Kawarau Jet's rule book seen as private

The rule book for Kawarau Jet, containing "valuable intellectual property", will be seen by only a few select eyes during the operator's continuing Environment Court battle to keep jet-boat rival Thunder Jet off the Kawarau River.

Judge Laurie Newhook, sitting with commissioners David Bunting and John Mills, signed off on the revised confidentiality agreement regarding Kawarau Jet's safe operational plan, at the Queenstown District Court on Wednesday.

The agreement was reached between Jim Castiglione, counsel for the appellants Kawarau Jet Holdings Ltd and Clearwater Pursuits Ltd, Pru Steven, counsel for Queenstown Water Taxis Ltd (QWT), which trades as Thunder Jet, and Graeme Todd, lawyer for the respondent Queenstown Lakes District Council, after an hour-long adjournment.

A safe operational plan is required for jet-boats carrying passengers at planing speed under maritime rule part 80.

Mr Castiglione described Kawarau Jet's safe operational plan as a "rule book", which was a "commercially sensitive document", and submitted to the court a draft confidentiality order.

Judge Newhook said he was concerned Ms Steven and Mr Todd would not be able to argue against the safe operational plan if they could not read it.
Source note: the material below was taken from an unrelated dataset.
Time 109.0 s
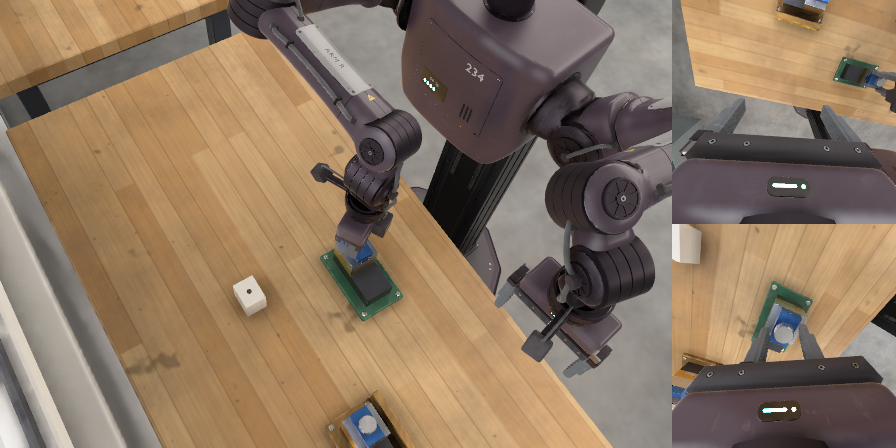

Both counsels said they wanted the opportunity.

The agreement enabled only Ms Steven, Mr Todd, harbour master Marty Black and Nicholas Hamilton, an experienced commercial jet-boat driver and witness for QWT, to read the document.

There would be no reading aloud in open court. However, witnesses could read relevant sections and make verbal reference to paragraph numbers.

New Zealand Jet Boat Association racer and safety officer Lance Kerr, of Christchurch, appeared for QWT yesterday.

According to his submission, Mr Kerr said he believed multiple commercial operators, along with recreational jet-boats, can co-exist safely on the Kawarau River in the areas in which QWT wanted to operate, provided the basic river right rule was abided by.

The Environment Court was adjourned yesterday when an unnamed lawyer developed an undisclosed illness overnight.

• An application was lodged to adjourn the Kawarau Jet appeal when the hearing resumed yesterday morning.

The application was supported by the other two lawyers.

The hearing will return to Queenstown and may resume in June. The appeal had been scheduled to conclude today.